Ci sono poi donne che rubano al mondo gli eroi e, imprigionandoli nei loro edenici horti conclusi , giardini di delizie, padrone del diavolo ed esperte in scongiuri, li sviliscono nell’ incanto dei sensi, nell’ oblio del principio di realtà ossia del dovere della prestazione bellica; nell’oblio, infine, del dovere di fedeltà alla sposa : sono le maghe- maliarde.
Echi delle omeriche Circe e Calipso, le discinte e lascive Giliana e Gualtiera (o Voltiera in Lo Dico) indossavano un copricapo a cono , un mantello, corti pantaloni a zucca su gambe nude e un bolerino che esibiva le braccia ornate da monili e lunghi guanti bianchi : “Voltiera è il nome mio; ed ho altre sorelle che vivono scherzando con me; ciò dicendo offrì volentieri al cavaliere il proprio fiore, sicchè Astolfo spogliossi delle armi per prendere tale possesso.” Gualtiera e Giliana una volta abbandonate dai rispettivi seduttori, divengono madri, e madri di eroi : Giliana genera con Milone Agolaccio, Gualtiera genera con Astolfo Serabello. Gualtiera si vendicherà su Orlando che Astolfo dal suo incanto e su Astolfo stesso.
I due paladini guadagneranno da Gualtiera gli oscuri auspici:” A te Orlando predico che un giorno sarai pazzo per una donna saracena. A te Astolfo la mia profezia e il mio sortilegio: ti tolgo la forza, ma ti dò il coraggio”, tanto che Astolfo non avrà timore di salire sull’ippogrifo per recuperare sulla Luna il senno di Orlando; ed entrerà poi per primo nella gola di Roncisvalle trovandovi immediata morte .
Gualtiera spezza , disperata d’ amore, così il binomio forza –coraggio da sempre ubi consistam della virtù cavalleresca e virile tout court .

Ci sono donne che si accendono di fiamma d’amore e intraprendono l’ iniziativa della cattura erotica prima che lo faccia il maschio prescelto: la giovanissima principessa di Armenia Drusiana nella storia di Buovo d’ Antona (Hanston in Inghiterra) di Andrea da Barberino, fa innamorare il giovanissimo principe Buovo, ridottosi a “ trinciante di tavola” alla corte del re armeno, perché fuggiasco ed esule dalla patria . Durante un pranzo “Ella lasciò cadere il coltellino e poi si chinava e fece vista di non lo potere aggiungere e disse:” Vello qui e preselo per i capelli e per lo mento e baciollo e prese il coltellino e rizzossi. E Buovo uscì di sotto la tavola tutto cambiato di colore per la vergogna.

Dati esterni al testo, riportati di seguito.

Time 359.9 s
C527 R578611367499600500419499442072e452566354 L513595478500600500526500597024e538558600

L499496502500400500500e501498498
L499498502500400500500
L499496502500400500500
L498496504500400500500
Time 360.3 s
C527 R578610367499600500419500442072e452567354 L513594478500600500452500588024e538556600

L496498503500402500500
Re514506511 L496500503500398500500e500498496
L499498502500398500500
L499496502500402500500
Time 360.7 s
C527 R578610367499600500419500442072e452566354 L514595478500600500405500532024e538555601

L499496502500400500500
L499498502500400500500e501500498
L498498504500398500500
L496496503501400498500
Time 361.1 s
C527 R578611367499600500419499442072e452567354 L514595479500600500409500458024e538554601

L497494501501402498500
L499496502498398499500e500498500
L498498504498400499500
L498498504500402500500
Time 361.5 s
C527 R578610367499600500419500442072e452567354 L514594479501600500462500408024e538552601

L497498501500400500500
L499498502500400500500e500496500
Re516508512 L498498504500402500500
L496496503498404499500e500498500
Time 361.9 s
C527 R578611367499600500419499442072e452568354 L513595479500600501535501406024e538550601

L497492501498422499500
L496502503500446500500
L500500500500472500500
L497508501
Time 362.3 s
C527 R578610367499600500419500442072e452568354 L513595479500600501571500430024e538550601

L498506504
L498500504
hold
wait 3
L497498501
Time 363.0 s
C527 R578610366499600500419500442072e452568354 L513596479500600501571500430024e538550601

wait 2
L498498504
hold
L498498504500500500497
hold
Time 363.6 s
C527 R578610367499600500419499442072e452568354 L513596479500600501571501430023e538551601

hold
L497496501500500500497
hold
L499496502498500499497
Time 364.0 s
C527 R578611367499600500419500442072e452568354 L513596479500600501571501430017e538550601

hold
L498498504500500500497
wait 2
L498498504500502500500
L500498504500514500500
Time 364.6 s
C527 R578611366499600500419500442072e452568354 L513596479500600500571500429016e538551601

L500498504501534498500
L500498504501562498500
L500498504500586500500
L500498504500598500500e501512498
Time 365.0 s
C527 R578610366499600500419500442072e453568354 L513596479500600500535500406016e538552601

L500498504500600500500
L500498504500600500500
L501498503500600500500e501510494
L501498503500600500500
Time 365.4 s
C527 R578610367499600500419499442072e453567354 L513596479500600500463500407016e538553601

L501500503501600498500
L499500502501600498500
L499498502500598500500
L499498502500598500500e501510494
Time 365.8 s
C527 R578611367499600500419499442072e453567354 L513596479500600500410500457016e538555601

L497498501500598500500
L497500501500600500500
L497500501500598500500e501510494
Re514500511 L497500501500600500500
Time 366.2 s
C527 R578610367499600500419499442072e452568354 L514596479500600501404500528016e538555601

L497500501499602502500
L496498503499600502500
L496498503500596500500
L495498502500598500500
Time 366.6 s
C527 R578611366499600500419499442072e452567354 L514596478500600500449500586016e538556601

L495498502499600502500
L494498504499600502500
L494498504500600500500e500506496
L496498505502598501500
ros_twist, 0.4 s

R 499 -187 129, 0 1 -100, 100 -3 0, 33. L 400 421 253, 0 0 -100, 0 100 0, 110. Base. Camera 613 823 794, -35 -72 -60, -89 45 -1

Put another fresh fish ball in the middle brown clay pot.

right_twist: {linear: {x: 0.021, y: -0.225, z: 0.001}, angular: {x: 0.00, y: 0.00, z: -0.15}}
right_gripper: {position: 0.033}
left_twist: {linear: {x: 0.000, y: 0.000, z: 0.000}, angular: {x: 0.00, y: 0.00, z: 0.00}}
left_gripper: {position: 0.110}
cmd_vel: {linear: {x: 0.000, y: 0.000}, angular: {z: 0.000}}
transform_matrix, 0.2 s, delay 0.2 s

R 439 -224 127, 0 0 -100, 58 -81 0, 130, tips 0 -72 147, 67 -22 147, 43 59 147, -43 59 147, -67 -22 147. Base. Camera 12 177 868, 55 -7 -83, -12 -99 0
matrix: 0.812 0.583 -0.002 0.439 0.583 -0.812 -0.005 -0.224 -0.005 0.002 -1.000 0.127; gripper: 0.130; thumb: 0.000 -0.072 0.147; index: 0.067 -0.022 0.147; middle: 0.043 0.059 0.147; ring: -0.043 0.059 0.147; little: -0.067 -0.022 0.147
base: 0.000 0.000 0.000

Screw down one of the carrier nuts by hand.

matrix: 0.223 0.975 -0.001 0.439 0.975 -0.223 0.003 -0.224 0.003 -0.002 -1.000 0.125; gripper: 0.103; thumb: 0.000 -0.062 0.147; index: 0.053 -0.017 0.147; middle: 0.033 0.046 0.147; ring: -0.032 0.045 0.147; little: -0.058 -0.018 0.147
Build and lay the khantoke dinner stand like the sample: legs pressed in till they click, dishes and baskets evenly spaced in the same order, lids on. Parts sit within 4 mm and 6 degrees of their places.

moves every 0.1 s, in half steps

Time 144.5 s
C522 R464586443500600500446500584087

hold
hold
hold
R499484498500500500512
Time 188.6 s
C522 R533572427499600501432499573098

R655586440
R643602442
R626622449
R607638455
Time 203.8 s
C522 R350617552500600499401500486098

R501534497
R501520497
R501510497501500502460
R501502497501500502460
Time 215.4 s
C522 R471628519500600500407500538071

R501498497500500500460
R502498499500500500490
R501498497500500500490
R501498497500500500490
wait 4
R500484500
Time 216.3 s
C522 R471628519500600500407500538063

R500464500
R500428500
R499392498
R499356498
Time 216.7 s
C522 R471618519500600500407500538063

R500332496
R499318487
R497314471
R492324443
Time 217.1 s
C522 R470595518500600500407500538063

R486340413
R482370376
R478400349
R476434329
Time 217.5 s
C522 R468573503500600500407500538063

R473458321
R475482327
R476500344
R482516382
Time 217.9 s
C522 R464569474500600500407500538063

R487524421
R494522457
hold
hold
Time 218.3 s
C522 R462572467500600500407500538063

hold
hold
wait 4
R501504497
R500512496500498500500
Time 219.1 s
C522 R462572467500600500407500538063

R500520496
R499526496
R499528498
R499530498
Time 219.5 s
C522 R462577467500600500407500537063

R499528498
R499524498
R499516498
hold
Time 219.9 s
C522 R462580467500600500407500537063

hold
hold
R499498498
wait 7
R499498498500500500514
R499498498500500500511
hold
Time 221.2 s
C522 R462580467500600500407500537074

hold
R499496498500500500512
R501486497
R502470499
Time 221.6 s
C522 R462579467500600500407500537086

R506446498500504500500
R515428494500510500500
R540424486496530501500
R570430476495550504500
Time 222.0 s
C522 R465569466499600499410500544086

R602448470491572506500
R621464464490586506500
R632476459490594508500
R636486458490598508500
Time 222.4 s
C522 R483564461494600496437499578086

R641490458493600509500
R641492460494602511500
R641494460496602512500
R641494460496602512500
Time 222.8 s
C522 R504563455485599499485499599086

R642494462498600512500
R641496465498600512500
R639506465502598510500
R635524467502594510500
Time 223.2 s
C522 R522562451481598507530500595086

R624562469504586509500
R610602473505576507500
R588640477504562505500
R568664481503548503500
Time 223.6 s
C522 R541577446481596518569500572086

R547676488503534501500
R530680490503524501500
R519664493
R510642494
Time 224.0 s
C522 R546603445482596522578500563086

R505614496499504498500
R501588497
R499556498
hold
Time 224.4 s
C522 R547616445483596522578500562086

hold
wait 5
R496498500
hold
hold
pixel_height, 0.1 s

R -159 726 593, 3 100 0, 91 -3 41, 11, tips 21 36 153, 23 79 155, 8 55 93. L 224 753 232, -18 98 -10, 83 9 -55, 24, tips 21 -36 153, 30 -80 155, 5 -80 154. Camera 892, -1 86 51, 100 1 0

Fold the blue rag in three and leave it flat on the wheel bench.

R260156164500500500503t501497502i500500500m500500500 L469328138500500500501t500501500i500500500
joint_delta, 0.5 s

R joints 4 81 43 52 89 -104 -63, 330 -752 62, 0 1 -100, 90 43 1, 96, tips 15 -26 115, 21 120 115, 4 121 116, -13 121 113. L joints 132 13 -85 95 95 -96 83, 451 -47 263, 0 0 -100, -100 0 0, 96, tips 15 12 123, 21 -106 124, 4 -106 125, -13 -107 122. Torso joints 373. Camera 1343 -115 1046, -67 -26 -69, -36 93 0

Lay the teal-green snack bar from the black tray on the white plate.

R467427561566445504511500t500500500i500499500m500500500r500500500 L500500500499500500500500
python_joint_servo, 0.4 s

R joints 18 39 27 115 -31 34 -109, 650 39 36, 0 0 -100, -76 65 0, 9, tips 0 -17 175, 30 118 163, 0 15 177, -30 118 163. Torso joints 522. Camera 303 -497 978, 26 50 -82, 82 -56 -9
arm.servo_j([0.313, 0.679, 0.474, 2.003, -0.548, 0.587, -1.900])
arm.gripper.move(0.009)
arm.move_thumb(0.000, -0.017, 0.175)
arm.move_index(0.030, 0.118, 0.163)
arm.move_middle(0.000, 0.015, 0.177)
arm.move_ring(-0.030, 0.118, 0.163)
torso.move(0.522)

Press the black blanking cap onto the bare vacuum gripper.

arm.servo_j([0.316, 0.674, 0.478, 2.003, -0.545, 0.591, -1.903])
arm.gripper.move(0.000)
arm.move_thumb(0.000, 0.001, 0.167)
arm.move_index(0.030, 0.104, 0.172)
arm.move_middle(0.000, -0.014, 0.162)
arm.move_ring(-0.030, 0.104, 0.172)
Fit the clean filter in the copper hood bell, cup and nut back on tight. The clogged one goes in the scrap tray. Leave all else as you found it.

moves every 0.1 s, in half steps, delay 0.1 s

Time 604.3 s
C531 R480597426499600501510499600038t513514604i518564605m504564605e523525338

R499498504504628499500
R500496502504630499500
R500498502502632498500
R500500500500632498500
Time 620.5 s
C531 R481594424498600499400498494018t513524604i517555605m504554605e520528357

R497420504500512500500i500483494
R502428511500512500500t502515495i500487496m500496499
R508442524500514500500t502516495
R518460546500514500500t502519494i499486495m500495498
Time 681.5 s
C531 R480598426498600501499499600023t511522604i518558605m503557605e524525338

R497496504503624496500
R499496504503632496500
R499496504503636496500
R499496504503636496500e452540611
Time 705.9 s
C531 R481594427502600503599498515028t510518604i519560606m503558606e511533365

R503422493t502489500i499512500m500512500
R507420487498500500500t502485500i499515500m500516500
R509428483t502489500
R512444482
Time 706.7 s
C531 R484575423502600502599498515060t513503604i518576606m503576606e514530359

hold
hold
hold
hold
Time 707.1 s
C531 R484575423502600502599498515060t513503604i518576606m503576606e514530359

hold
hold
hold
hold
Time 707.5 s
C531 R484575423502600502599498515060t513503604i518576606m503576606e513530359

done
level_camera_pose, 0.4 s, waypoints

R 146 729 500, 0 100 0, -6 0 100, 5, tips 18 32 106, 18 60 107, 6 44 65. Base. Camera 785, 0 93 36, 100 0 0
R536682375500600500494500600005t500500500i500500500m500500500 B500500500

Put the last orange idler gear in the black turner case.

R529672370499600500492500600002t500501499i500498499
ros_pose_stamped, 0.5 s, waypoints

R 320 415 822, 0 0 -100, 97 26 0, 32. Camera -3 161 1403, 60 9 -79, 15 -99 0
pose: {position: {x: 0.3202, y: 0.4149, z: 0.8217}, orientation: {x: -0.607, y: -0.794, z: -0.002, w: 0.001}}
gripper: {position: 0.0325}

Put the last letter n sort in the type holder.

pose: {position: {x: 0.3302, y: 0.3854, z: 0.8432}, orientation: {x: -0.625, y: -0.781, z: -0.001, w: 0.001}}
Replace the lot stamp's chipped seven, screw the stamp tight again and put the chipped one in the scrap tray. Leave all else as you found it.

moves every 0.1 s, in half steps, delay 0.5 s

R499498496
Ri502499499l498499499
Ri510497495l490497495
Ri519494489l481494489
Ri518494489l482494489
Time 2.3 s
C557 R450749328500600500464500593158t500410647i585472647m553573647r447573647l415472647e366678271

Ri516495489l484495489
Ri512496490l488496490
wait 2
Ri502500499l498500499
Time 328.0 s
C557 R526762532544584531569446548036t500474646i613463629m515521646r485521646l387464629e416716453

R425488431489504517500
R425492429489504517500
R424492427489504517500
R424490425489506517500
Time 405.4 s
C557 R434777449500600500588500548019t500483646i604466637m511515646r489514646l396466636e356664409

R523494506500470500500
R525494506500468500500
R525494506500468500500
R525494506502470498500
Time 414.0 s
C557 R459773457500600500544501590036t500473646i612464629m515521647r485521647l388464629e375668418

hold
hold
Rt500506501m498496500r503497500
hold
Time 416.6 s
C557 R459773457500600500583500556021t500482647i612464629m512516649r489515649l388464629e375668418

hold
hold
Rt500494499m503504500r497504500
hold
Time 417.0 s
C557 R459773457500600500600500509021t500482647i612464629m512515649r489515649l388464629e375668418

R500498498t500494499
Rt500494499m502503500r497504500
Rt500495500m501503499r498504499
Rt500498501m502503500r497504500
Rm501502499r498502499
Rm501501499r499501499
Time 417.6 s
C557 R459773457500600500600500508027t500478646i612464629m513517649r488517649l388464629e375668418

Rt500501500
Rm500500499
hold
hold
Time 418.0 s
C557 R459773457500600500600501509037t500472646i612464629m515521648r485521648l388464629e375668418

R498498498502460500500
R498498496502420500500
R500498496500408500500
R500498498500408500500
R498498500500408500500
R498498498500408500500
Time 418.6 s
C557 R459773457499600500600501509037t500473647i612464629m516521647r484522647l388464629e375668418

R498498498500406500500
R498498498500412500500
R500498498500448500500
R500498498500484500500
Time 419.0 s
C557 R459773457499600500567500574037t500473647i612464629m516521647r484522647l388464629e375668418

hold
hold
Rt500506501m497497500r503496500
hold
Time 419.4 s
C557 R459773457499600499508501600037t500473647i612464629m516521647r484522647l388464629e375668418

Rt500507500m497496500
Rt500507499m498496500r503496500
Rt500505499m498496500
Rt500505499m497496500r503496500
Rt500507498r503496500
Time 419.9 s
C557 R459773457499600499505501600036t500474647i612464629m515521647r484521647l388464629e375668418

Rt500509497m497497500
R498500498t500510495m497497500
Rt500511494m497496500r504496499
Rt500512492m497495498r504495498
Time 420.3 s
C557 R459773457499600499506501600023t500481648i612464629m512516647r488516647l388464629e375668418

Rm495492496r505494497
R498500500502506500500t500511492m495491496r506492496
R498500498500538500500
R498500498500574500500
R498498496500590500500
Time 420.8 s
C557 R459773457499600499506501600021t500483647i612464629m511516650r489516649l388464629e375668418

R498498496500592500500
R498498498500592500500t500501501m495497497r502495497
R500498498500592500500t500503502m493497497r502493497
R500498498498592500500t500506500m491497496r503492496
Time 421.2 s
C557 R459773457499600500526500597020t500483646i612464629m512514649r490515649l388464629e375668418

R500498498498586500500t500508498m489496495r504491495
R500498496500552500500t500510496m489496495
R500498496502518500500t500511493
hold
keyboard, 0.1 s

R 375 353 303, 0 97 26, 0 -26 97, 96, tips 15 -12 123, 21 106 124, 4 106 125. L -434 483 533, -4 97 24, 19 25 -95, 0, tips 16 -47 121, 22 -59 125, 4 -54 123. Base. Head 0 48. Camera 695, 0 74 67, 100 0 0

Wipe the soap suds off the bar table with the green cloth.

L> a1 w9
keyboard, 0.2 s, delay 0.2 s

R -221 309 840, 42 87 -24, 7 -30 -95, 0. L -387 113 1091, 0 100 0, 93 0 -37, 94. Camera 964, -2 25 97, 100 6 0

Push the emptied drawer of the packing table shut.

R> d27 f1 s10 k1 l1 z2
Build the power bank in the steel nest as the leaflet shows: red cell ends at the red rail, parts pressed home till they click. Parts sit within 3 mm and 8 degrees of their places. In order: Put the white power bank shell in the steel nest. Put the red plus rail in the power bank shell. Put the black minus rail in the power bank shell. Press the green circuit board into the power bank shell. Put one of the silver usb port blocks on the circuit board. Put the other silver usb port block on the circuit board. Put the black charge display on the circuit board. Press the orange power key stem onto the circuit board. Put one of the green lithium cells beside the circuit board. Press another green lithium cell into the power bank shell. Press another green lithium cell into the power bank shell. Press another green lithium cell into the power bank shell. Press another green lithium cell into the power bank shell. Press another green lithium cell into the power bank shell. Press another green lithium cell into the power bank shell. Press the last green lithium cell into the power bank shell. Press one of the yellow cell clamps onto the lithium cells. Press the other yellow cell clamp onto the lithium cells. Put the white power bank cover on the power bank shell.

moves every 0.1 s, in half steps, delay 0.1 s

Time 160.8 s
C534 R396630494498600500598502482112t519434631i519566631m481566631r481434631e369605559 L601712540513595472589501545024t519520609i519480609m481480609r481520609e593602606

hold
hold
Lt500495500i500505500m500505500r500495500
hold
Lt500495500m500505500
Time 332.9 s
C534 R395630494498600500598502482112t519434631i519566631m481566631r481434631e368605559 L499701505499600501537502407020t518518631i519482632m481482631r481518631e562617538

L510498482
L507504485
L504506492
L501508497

Ci sono donne guerriere fortissime come Dama Rovenza dal Martello (presente nel Rubion d’ Anferna) che per godere la sola imago del nemico amato, Rinaldo paladino, dimentiche di tattica e prudenza ed esperienza bellica , perdono la vita trafitte dall’ amato medesimo fintosi morto, guarda caso, nel sesso unico luogo corporeo, guarda caso, vulnerabile: primo ed ultimo cruento immaginario amplesso , amplesso di amore e morte; donne per amore folli, come Azea dell’ Erminio (Azea innamoratasi di Tigreleone figlio di Erminio, ne resta gravida; perduto l’amato, morirà fra le sue braccia in un manicomio dell’isola di Samo dove Tigreleone casualmente ha riconosciuto la voce di lei che-pazza- cantando, rievocava la loro vita) .
E’ il sovvertimento del modello letterario della donna-angelo nell’ angelizzazione dell’eros, inteso come eros captativo ma anche come eros oblativo: è il trionfo dell’ uomo-angelicato. In questo rovesciamento della divisione dei ruoli maschile e femminile , che la Storia invece da parte sua al contempo ribadiva, è l’uomo il desiderato, e non di rado è l’uomo ad essere tramite di conversione e di conversione istantanea alla fede dei nemici. E’ la donna a desiderare e, vinta d’amore, a far tutto perché la preda entri in suo possesso: e la preda è una sorta di angelo laico, nunzio terrestre di ardori sensuali non differibili.
Fedelsmonda, saracena regina di Costanza, (all’Opera dei pupi sono ‘saraceni’ tutti i non-cristiani), soccorsa da Oliviero contro Tilofarne (che le ha portato assedio poiché ella ne ha rifiutato la proposta di nozze), invaghitasi del suo soccorritore “ disse…sono pronta ad adorare Dio” (Lo Dico).

5 COMMENTS

  1. Finalmente un argomento interessante…anzi, più che interessante, esistente di per se stesso e non di riflesso, partorito come Atena Pallade dalla logorrea cerebrale dell’intellettuale nostrano…
    Merci, donna Donata.

    P.s. anche io vidi in tenera età alcuni spettacoli di pupi… e ciò ha creato l’humus per successive e sporadiche amicizie con pupari.
    Tra i ricordi più vividi della mia infanzia ci sono Rolando ed il feroce Saladino, spenzolanti dal muro di casa di un amato zio… con i loro brillocchi su elmi e scudi e quell’espressione compunta, eppur sognante allo stesso tempo…

    Bonnuit.

  2. fortuna che poi qualcuna ha usato la spada per tagliare i fili!
    que vivan tutte le orlando-vita, e tutte le goliarde modeste siciliane!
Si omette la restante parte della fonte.